Research

The GRID Lab Research Program

Our research focuses on the study of judgment and decision making. An overview of the field can be found here.

Psychological Theory of Judgment and Choice.

Much psychological theory focuses on averages and central tendency. The variability of experiences in the world is vast, and the variability between people plays a substantial role in predicting and understanding judgments and choices. We have several research programs focused on developing theories that integrate concepts of variability into cognitive theories of information processing, perceptions of validity, and group level judgment accuracy.

Perceptions of global risks are shaped by our personal experiences, which potentially contain little information about the risk we face. Global-local incompatibility is a statistical framework showing when variability in local environments is statistically incompatible with variability in global environments. In establishing the theory, we demonstrate that global-local incompatibility is present for perceptions of climate change.

Global-local incompatibility can potentially be overcome by a large enough crowd of individuals. If a crowd facing a global risk contains individuals whose experience represents the full variability of the global risk, this crowd is more likely to be wise than any subgroup.

We found evidence for global-local incompatibility in:

Perceptions of the COVID-19 pandemic. Personal experiences with COVID-19 in the year 2020 varied greatly across the US. We analyzed public data on COVID-19 infection rates at the start of the pandemic and linked variability of infection rates across the US to variability in perceptions of the pandemic across survey participants.

Perceptions of Tornado Season. Personal experiences from thunderstorms can shape perceptions of when tornadoes are likely to happen. In the American Southest, thunderstorm season and tornado season are not the same seasons. We found that survey respondents in the Southeast indicated their tornado season was similar to their thunderstorm season, as thunderstorms are more readily experienced compared to the atmospheric conditions for tornadoes.

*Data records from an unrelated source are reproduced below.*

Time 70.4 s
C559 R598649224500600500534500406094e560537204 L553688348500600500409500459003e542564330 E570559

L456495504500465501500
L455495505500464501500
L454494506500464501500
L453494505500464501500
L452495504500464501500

The accuracy of judgments can be understood by taking a measure of accuracy and decomposing it into its contributing component parts.

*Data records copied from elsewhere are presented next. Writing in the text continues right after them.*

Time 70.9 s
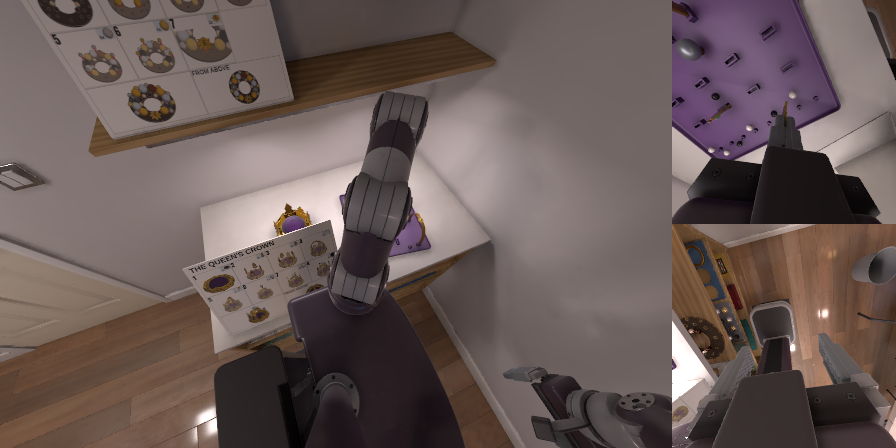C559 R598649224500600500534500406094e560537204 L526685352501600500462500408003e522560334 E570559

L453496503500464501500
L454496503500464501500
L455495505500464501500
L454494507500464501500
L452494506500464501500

For a collection of expert judgments, the correlations between experts are likely to be due to the information available in the environment. Under these circumstances, differences between experts in how they use information plays a much smaller role in determining their final judgment. As correlations increase, less is gained from aggregating additional expert judgments.

Decision makers learn how to predict something from observations in the environment. If the environment is noisy, judgments across a group of people can be based on different mappings learned from their own idiosyncratic experiences, increasing judgment error within the group.

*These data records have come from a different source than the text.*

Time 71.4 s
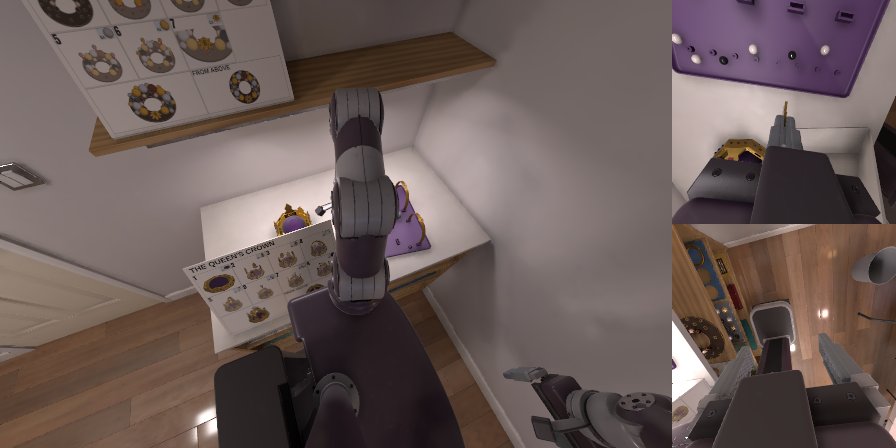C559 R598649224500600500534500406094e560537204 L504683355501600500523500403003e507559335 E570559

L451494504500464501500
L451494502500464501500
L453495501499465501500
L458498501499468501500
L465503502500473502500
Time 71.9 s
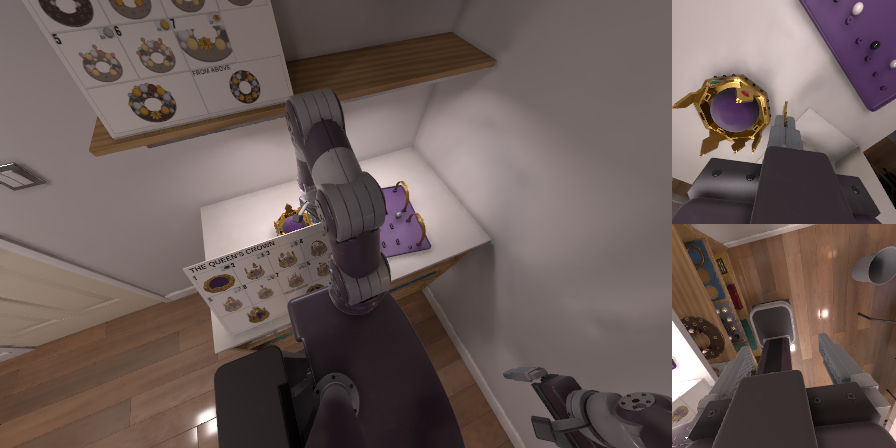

This line of research is currently under development. We propose a new theory of judgment based on fusing operationally efficient algorithms from computer science with psychological theories of judgment to form a new theory of judgment that can dynamically react to changes in the environment.

The Role of Scientific Evidence in Judgment and Choice

The fringe of scientific knowledge is highly uncertain. Despite this uncertainty, the public still needs to make decisions based on the best evidence we have. Uncertain scientific evidence is the most difficult to communicate to the public. We have several research programs that focus on understanding and improving this process.

Scientific uncertainty is often assessed and captured using concepts from statistics, which are difficult to communicate clearly to the public without being overly technical. Verbal expressions of probability (e.g., likely) are commonly used as a way to express probability when an exact probability is not known. We have empirically tested the effectiveness of verbal probability and found that verbal probabilities do little to improve communication of uncertainty, and they may lead to an “illusion of communication.”

Methodology for Studying Judgment and Choice

The study of judgment and choice faces unique challenges that require special attention to perform robust and generalizable modeling, data analysis, and statistical inference. We have several research programs that focus on developing, demonstrating, and testing robust methodology for the study of judgment and choice.

A composition is a set of numbers that are contrained to sum to a constant value (such as probability or proportions). There are many types of variables that are measured in the psychological sciences that have this property. For example, judgments of the chances of a tornado in different seasons of the year should sum to 100% across the seasons. A composition contains dependencies between the measured variables that can be analyzed using compositional data analysis.

We are developing methods for allowing participants to provide sets of answers on a survey. This can enable researchers to quickly and effectively understand uncertainty and ambiguity inherent in survey questions.

The data collected using interval-valued survey responses can be analyzed using a compositional data analysis framework.